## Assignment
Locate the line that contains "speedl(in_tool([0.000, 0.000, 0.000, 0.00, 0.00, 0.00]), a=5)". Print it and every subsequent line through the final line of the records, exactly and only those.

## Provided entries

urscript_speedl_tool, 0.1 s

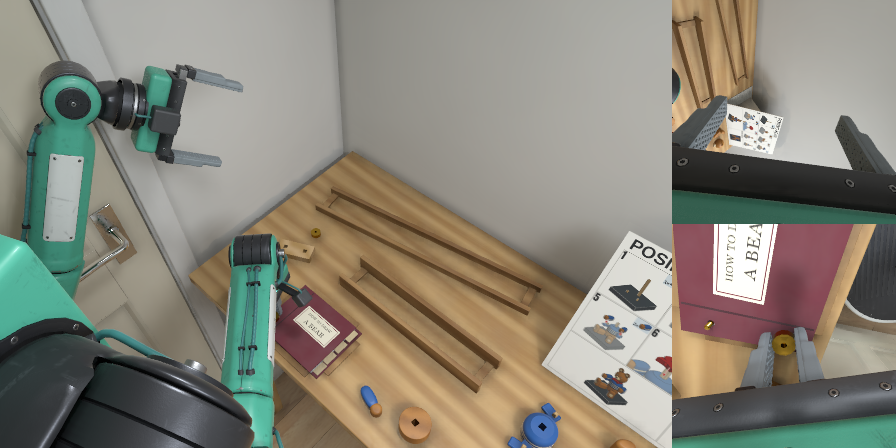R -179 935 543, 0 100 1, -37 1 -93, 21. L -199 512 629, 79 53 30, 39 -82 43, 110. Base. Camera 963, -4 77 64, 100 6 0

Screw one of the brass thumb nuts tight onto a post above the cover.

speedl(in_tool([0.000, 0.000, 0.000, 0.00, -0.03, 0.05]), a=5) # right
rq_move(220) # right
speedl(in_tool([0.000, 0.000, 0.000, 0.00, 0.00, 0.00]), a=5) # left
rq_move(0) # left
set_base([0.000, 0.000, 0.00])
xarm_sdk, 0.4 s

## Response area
speedl(in_tool([0.000, 0.000, 0.000, 0.00, 0.00, 0.00]), a=5) # left
rq_move(0) # left
set_base([0.000, 0.000, 0.00])
xarm_sdk, 0.4 s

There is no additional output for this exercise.